Dr. Ryan T. Anderson, the William E. Simon Senior Research Fellow in American Principles and Public Policy at The Heritage Foundation, warned that “at stake are not only parental rights, but the well-being of children who suffer from gender dysphoria.” He argued that most children (80 to 95 percent of children) grow out of gender dysphoria, but hormone blockers — which, he points out, are not FDA approved for that particular diagnosis due to their negative long-term effects — interfere with this process.
“Starting a young child on a process of ‘social transitioning’ followed by puberty-blocking drugs was virtually unthinkable not long ago, and the treatment is still experimental. Unfortunately, many activists have given up on caution, let alone skepticism, about drastic treatments,” he said.
“A more cautious therapeutic approach begins by acknowledging that the vast majority of children with gender dysphoria will grow out of it naturally,” he continued. “An effective therapy looks into the reasons for the child’s mistaken beliefs about gender, and addresses the problems that the child believes will be solved if the body is altered.”
Karen Brinkman, the parents’ attorney, had argued that the child was not “even close to being able to make such a life-altering decision at this time” due to her age and mental state.
Brinkman contended that the parents “have done their due diligence contacting medical professionals, collecting thousands of hours of research,” and believe that the administration of hormones are not a “medically necessary form of treatment” and that it “would do more harm than good.”

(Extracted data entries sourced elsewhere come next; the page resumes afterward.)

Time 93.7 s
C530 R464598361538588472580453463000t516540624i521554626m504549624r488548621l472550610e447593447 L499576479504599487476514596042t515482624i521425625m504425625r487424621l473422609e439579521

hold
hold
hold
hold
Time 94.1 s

In the custody decision, Hendon said the parents will have visitation rights and are “encouraged to work toward a reintegration of the child into the extended family.”

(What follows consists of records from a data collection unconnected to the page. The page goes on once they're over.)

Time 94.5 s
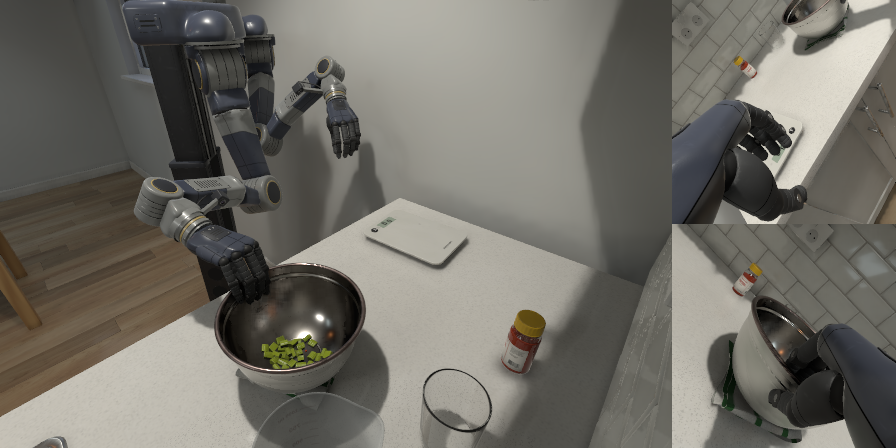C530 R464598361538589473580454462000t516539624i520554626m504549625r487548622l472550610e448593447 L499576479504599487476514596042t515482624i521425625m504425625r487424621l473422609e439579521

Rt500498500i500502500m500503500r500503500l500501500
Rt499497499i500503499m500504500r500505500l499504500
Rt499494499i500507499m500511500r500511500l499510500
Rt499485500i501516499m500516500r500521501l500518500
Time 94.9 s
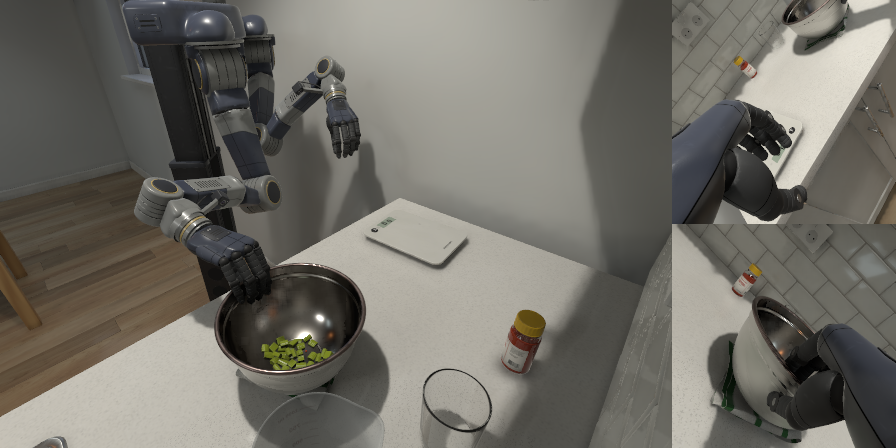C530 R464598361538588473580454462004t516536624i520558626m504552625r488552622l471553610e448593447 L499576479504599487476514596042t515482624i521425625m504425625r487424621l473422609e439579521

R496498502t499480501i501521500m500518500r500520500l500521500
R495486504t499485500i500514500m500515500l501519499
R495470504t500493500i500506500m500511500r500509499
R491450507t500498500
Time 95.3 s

She also said that because such a case will appear again, Ohio lawmakers must create legislation giving judges a framework in which they can evaluate a patient’s right to gender therapy.
“What is clear from the testimony presented in this case and the increasing worldwide interest in transgender care is that there is certainly a reasonable expectation that circumstances similar to the one at bar are likely to repeat themselves,” she wrote. “That type of legislation would give a voice and a pathway to youth similarly situated as (the teen) without attributing fault to the parents and involving them in protracted litigation which can and does destroy a family unit.”